Barkat Khan was shot dead as he slept, curled up in the muck in one of the roughest parts of Karachi, Pakistan. He was a dirt-poor 13-year-old Afghan who never went to school and never dared to dream of a better life.
Friends say he was an innocent victim of an increasingly vicious cycle of ethnic violence in Pakistan’s largest city, a battleground between economic migrants from the northwest and Afghanistan, and original settlers from India.
Barkat was one of more than 20,000 children — the vast majority of them Afghans — who work for US$2 a day collecting trash dumped by the 18 million residents of Karachi.
They toil from dawn to night, braving the punishing climate and health dangers posed by toxic waste. Now they are caught up in one of Pakistan’s most under-reported wars: the violence that tears neighborhoods of the country’s richest city to shreds, trampling underfoot the unknown and the defenseless.
“Karachi has become too dangerous. People are being killed indiscriminately, among them, my friend,” said Barkat’s friend, 12-year-old Jamali.
He and Barkat came to Pakistan as babies when their parents fled the city of Kandahar when US-led troops invaded Afghanistan after the Sept. 11, 2001, attacks in the US.
Like tens of thousands of Afghans, the family eventually moved to Karachi in search of work, abandoning their first port of call, the southwestern city of Quetta, where Taliban and their families are said to have settled.
Five years later, Barkat was dead.

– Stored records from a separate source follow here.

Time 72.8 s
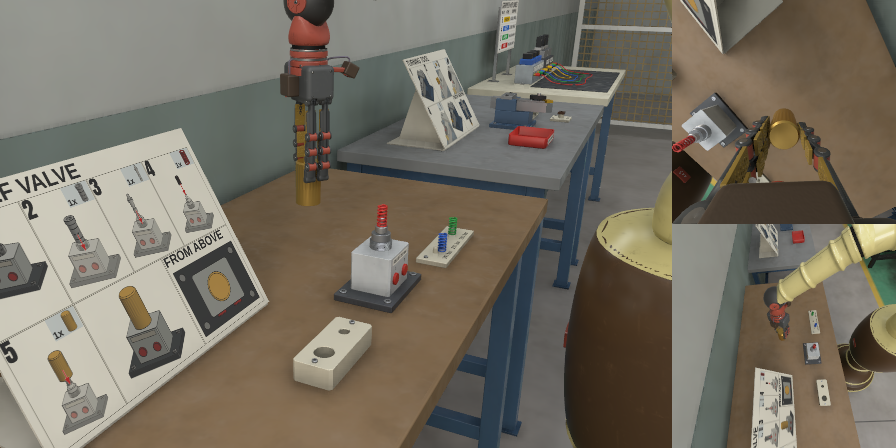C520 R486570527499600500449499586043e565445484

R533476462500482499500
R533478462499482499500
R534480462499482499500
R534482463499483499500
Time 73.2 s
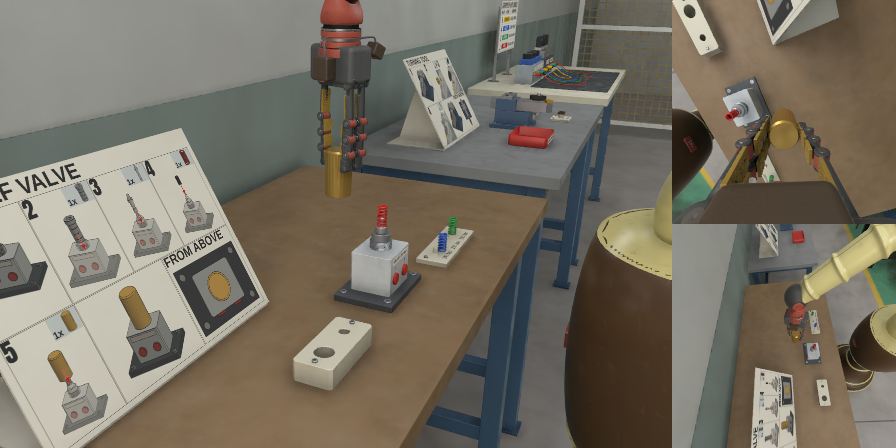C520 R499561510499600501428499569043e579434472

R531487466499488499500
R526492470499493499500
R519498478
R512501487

His parents are devastated by the loss of their only child.
Police say Barkat was an unwitting victim of ethnic and political violence that has reached record levels in Karachi, Pakistan’s economic powerhouse, which accounts for 42 percent of GDP.
The Human Rights Commission of Pakistan says more than 1,100 people have been killed so far this year — the vast majority without any political affiliation whatsoever.
If the killings continue at the same pace, this year will top the 1,715 who perished the previous year, itself the worst death toll in 16 years.
The troubles are blamed on Mohajirs, Urdu speakers who migrated from India after Pakistan’s partition and who dominate the city, and on an influx of Pashtuns from Afghanistan and Pakistan’s northwest.
Migration and population growth have put enormous pressure on resources in the port city located on the Arabian Sea.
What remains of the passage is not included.